In order to illuminate the importance of power to the study of HRD, it is crucial to examine the
inseparability of power between academic disciplines, and between HRD practitioners. By
conducting research, using the techniques of deconstruction, into the dominant and subjugated
discourses in their organisations, HRD practitioners could gain far greater insight into the
invisible workings of managing and organising than is provided by other analyses of
organisational workings. This could provide us with a powerful tool for understanding and
influencing future ‘re-authoring’ in the workplace.
The professional education system of the Chartered Institute of Personnel and Development
(CIPD) plays a major role in defining the accepted discourse of the profession, the rather
disparate bag of practices that have almost by default become the responsibility of the profession
could be questioned and subjected to critical examination. The overall ethical stance of
practitioners is also rarely discussed, being a kind of invisible acceptance of the managerialist,
efficiency meta-narrative drives everything. The concept of habitus (Bourdieu and Wacquant
1992;120) applies to the way that practices ‘become at home with themselves’ (Usher et al
1997;59). The habitual practices that are so comfortably a part of an uncritical HRD role are the
personnel habitus As Brubaker puts it, ‘The habitus determines the manner in which problems
are posed, explanations constructed, and instruments employed.’ (Brubaker 1993;213). If the
HRD practitioner is going to expand their view of what is possible from within an HRD role and
change their practices to reflect this, then a major hurdle that needs to be explored is their own
self imposed limits on the role of the HRD profession and this may be reinforced within the
academic arena.
Another consideration to reviewing the role of an HRD practitioner is the way in which they and
their role can be inscribed and objectified (defined in a limiting way) by others in the
organisation. Lyotard provides the concept of ‘the differend’ to explain the difficulties in
gaining acceptance for new ideas that fall outside of the accepted discourse. The differend is the
name Lyotard uses to describe the shutting out of one player from a ‘language game’ The
concept of a ‘language game’ is derived from Wittgenstein. This shutting out phenomena occurs
where there are no agreed rules for the introduction of something new to the game. This could
be a new rule, a new idea, principle or grievance. The differend is the impossibility of giving
expression to an injustice, as it is rendered invisible. This has implications for HRD
practitioners trying to introduce new concepts and values to an organisation.

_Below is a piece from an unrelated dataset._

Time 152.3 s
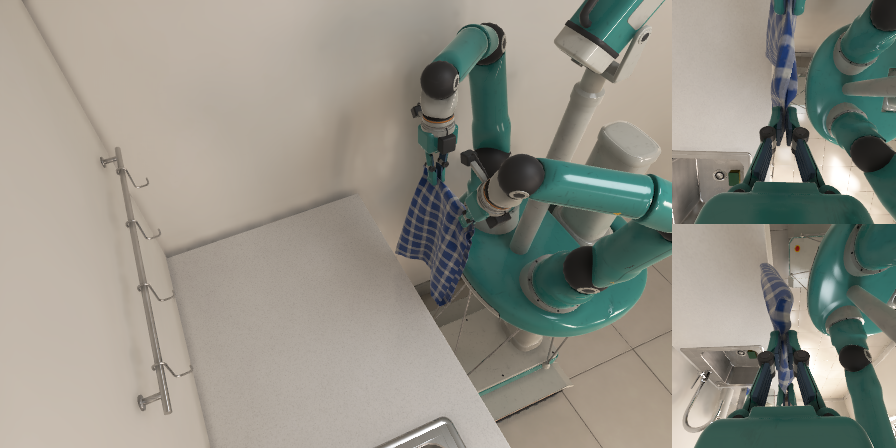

Many of the issues that I have explored in this paper are complex and pose as many questions as
they provide answers. The aim of the paper is not to offer a prescription, but to stress the
importance of actively exploring and working with the complexities and contradictions with
HRD. In this respect therefore, the issues unveiled within the paper are likely to generate
additional uncertainties in ‘What’s not being talked about’ in the design and process of HRD.
However, it is important that our own hesitancies and anxieties about working with these
differences (power, conflict, authority, emotion) do not impede such a process because, as
educators and practitioners, we encounter these ambiguities in the workplace every day.